1. A privacy-protecting voice phishing detection method using federated learning in a voice phishing detection system including a central server and multiple user terminals, The above central server performs the step of distributing the initialized global model to each user terminal; A step in which each user terminal individually trains a local model generated based on the parameters of the global model using a previously collected training dataset, and then individually transmits the training results of the local model to a central server; The above central server aggregates the training results of the local model through each user terminal, updates the global model, and then transmits them to each user terminal; and A voice phishing detection method comprising the step of each user terminal updating a local model based on parameters of a received global model and using the updated local model to detect whether voice phishing is occurring from text data regarding voice data received during a phone call.

2. In Claim 1, The step of detecting whether voice phishing is occurring, above, is A voice phishing detection method in which, upon receiving a phone call, the user terminal converts voice data into text data based on speech recognition (STT) technology and applies the converted text data to the local model to detect whether voice phishing is occurring.

3. In Claim 1, A voice phishing detection method further comprising the step of the user terminal outputting an alarm when the voice phishing is detected.

4. In Claim 1, A voice phishing detection method further comprising the step of the user terminal auto-labeling the text data based on the voice phishing detection result and storing it in a DB.

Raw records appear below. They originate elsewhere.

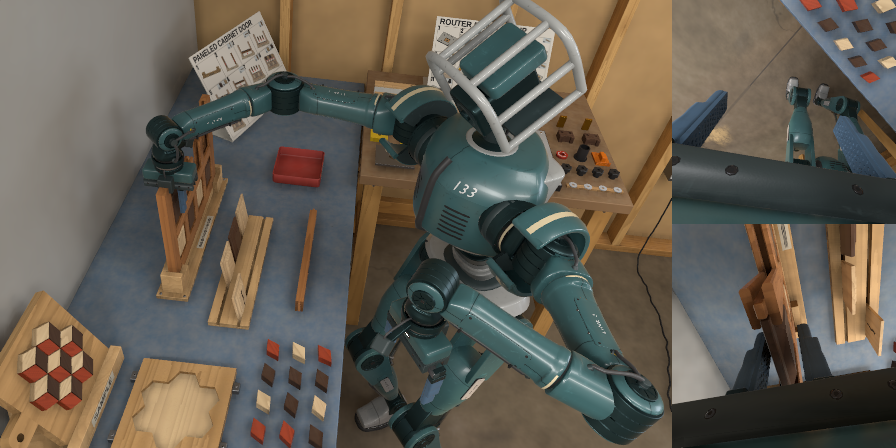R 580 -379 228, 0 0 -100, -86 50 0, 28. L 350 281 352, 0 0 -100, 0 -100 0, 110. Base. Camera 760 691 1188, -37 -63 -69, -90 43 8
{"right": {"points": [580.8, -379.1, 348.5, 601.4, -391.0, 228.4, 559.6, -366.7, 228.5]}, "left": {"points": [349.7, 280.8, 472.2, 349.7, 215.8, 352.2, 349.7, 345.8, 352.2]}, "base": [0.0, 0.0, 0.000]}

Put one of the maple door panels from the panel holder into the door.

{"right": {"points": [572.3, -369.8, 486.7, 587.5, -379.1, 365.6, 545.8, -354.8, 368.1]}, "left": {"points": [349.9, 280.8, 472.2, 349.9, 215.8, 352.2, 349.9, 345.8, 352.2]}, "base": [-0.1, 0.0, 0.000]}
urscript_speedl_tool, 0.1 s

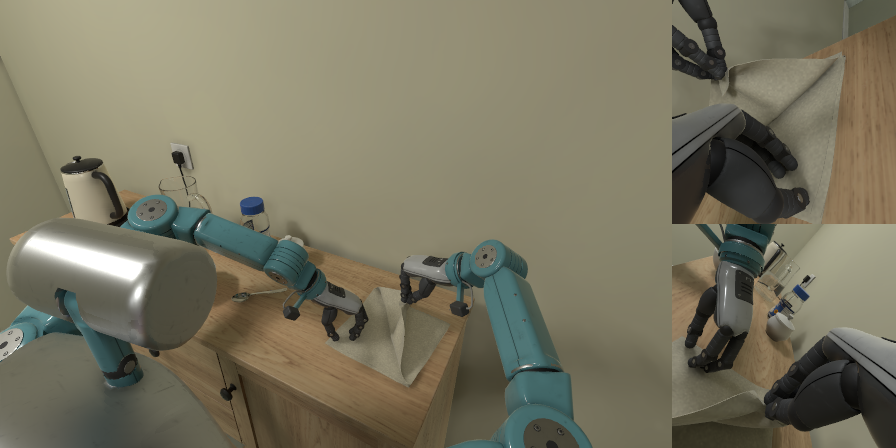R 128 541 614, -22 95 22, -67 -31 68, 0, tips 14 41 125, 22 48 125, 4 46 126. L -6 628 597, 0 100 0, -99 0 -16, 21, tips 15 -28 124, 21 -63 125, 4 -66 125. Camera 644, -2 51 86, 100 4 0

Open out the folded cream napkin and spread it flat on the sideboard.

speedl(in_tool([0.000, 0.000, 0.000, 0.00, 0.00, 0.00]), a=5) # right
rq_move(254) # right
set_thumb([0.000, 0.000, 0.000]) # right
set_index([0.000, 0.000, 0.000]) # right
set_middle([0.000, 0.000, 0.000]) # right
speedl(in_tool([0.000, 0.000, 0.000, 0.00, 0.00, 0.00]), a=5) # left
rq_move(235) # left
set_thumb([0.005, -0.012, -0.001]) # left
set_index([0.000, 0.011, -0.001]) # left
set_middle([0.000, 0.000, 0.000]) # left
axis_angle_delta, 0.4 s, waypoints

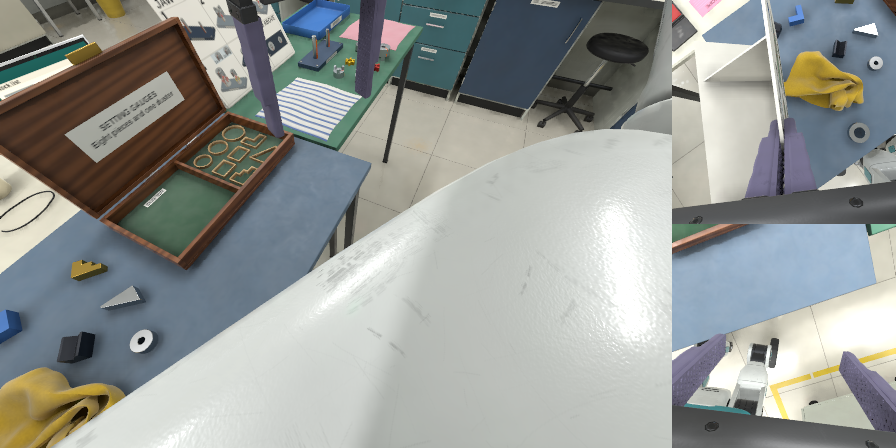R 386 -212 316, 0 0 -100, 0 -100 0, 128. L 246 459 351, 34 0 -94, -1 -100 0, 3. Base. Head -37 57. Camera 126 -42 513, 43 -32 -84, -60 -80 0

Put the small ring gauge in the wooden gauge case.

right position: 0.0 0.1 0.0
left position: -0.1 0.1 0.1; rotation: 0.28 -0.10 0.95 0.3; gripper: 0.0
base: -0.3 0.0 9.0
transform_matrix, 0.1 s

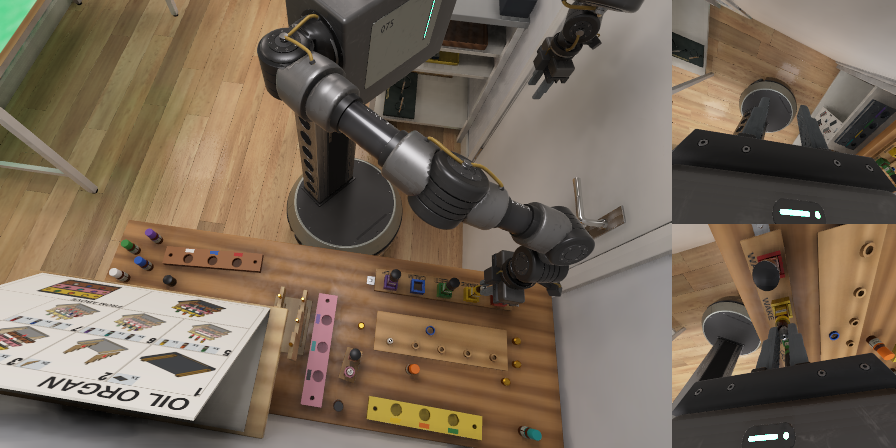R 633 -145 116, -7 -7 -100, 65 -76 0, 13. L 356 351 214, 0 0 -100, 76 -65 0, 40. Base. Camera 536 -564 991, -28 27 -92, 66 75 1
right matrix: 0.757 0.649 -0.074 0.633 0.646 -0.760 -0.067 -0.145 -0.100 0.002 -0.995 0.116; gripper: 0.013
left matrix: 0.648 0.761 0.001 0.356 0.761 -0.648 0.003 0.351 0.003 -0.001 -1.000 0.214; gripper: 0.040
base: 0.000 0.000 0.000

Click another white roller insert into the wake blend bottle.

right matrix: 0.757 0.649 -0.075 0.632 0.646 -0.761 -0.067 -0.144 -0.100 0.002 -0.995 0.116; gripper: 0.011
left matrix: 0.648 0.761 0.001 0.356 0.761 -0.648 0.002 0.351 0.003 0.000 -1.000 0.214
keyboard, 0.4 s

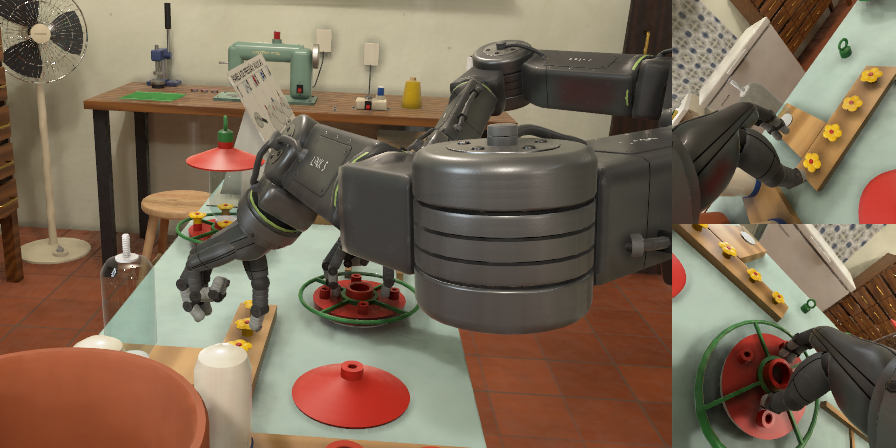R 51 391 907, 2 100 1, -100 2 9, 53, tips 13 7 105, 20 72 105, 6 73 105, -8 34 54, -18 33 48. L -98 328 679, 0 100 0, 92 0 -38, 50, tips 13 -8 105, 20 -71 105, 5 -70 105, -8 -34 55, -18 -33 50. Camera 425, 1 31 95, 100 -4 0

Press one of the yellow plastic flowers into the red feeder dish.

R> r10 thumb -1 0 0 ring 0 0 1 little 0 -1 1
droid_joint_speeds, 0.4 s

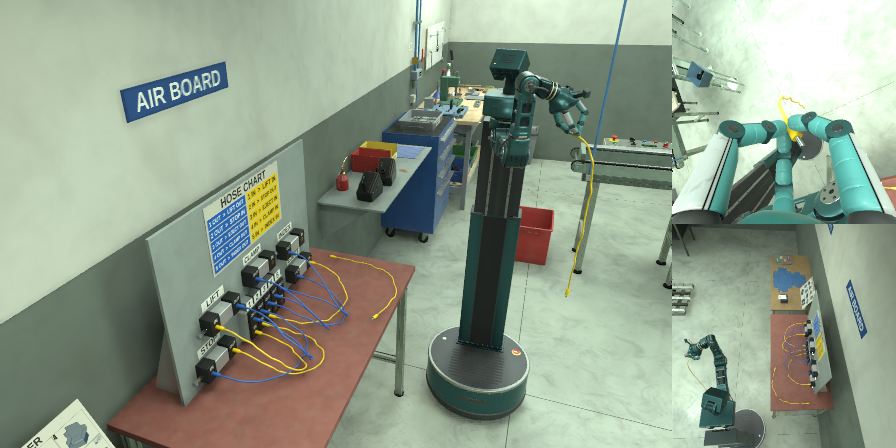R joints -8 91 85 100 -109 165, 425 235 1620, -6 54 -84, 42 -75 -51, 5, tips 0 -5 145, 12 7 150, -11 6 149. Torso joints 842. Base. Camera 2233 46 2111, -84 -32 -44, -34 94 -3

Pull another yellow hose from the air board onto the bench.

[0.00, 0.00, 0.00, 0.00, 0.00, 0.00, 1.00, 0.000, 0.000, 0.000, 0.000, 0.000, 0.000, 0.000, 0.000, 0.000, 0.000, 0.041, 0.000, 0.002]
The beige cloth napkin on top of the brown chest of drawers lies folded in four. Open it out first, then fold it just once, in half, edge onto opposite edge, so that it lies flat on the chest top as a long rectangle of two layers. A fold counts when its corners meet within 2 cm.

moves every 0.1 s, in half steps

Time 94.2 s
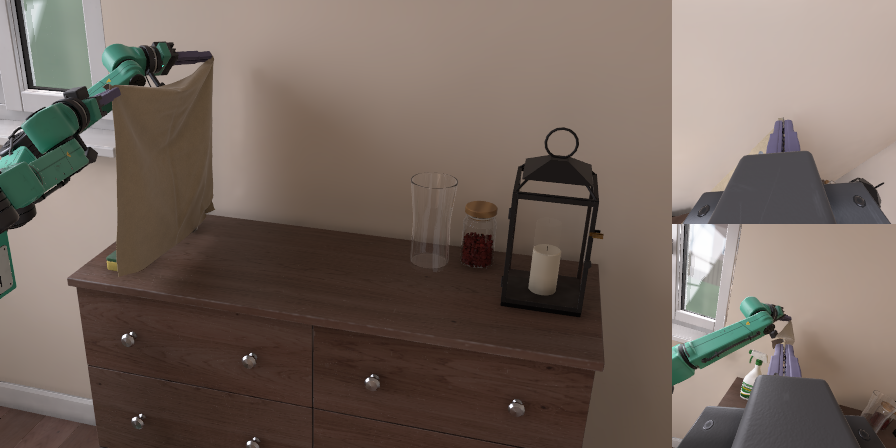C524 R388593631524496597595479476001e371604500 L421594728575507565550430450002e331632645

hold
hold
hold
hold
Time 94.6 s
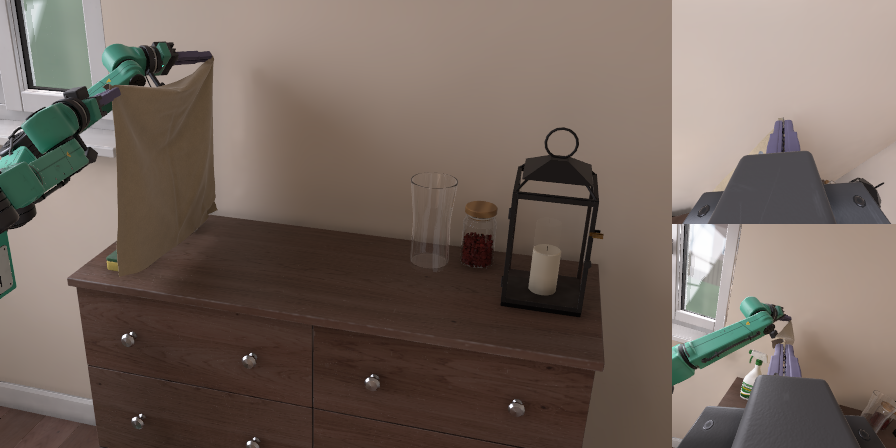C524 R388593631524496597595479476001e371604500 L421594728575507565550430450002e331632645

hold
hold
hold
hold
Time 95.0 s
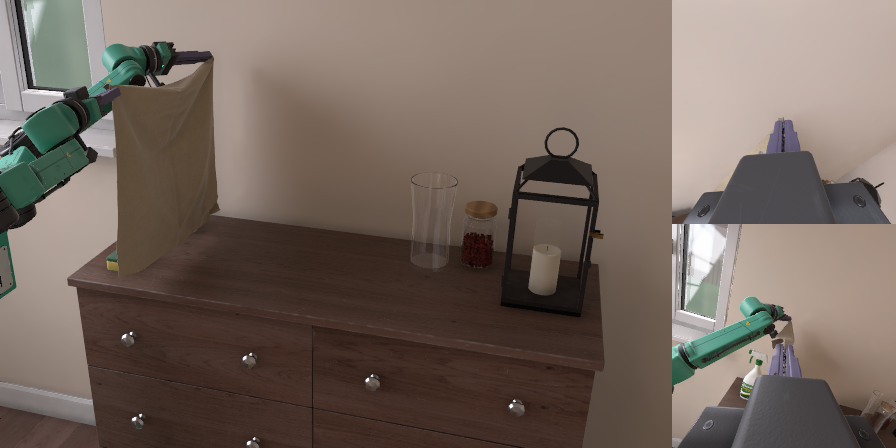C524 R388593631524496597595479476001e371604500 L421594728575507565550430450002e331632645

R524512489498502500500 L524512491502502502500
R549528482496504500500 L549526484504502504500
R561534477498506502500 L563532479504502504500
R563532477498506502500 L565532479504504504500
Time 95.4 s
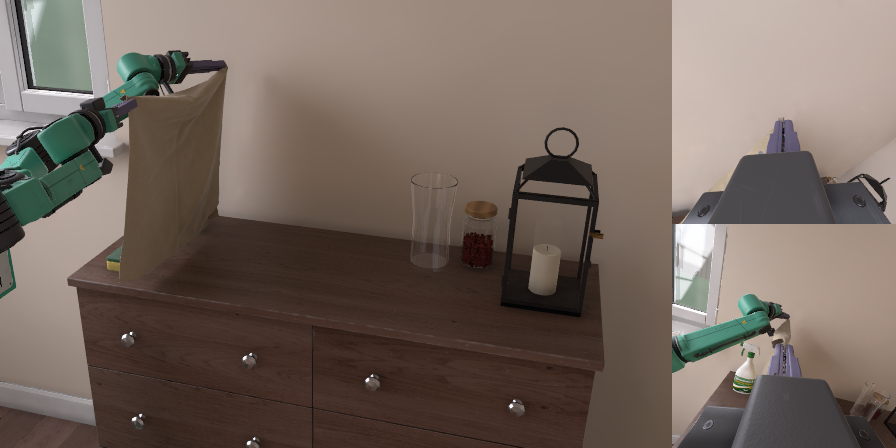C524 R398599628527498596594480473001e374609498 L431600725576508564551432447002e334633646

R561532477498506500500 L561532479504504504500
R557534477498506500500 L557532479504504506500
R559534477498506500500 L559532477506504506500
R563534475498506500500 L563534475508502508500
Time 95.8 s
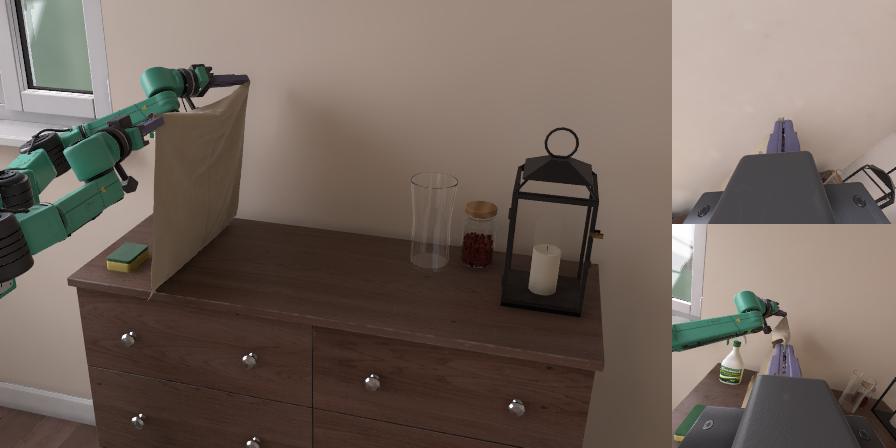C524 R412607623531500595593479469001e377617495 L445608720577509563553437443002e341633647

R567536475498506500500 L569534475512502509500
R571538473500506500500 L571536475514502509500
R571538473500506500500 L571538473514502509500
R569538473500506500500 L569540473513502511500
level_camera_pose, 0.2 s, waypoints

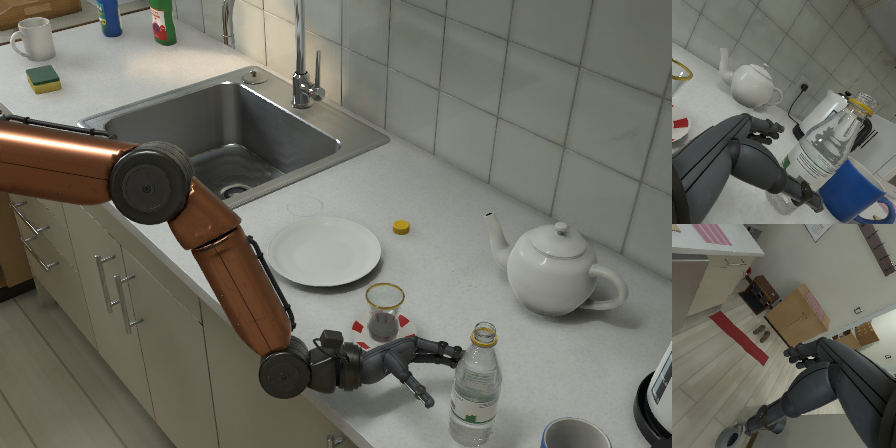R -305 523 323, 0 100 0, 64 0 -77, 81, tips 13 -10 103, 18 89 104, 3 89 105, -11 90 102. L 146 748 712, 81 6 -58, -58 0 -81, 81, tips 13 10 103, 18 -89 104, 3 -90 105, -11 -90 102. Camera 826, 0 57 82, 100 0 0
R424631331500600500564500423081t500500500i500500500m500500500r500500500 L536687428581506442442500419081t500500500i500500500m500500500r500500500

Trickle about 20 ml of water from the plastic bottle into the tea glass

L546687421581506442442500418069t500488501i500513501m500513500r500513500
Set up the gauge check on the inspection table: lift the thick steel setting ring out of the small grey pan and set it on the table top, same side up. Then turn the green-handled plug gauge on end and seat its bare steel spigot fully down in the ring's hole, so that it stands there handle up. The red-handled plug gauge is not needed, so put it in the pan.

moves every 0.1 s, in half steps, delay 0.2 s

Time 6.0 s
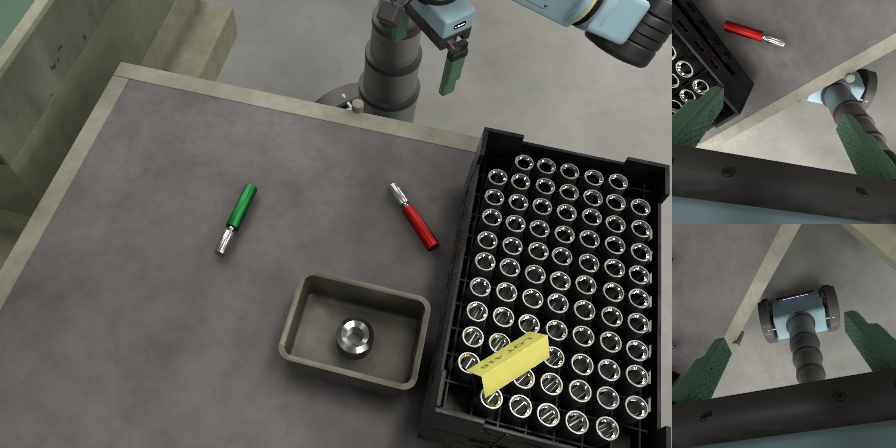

5. In Claim 4, The step of auto-labeling and storing in the DB above is, Classify the above text data into one of non-phishing, pending, or phishing, and A voice phishing detection method that re-labels data identified as having suffered phishing damage on a user terminal for a certain period among the data labeled as holding as phishing, and re-labels data identified as having suffered no phishing damage as non-phishing.

6. In Claim 4, A voice phishing detection method further comprising the step of the user terminal retraining and updating a local model through the labeled data and transmitting the training result of the local model to the central server to update the global model.

7. In a privacy-protected voice phishing detection system using federated learning, A central server that initializes a global model and distributes it to each user terminal, aggregates the training results of local models through each user terminal, updates the global model, and then transmits it to each user terminal; and It includes a plurality of user terminals that individually train a local model created based on the parameters of a global model distributed from the central server using a previously collected training dataset and individually transmit the training results of the local model to the central server. Each of the above plurality of user terminals is, A voice phishing detection system that, upon receiving the above-mentioned updated global model from a central server, updates the above-mentioned local model based on the parameters of the received global model and uses the updated local model to detect whether voice phishing is occurring from text data regarding voice data received during a phone call.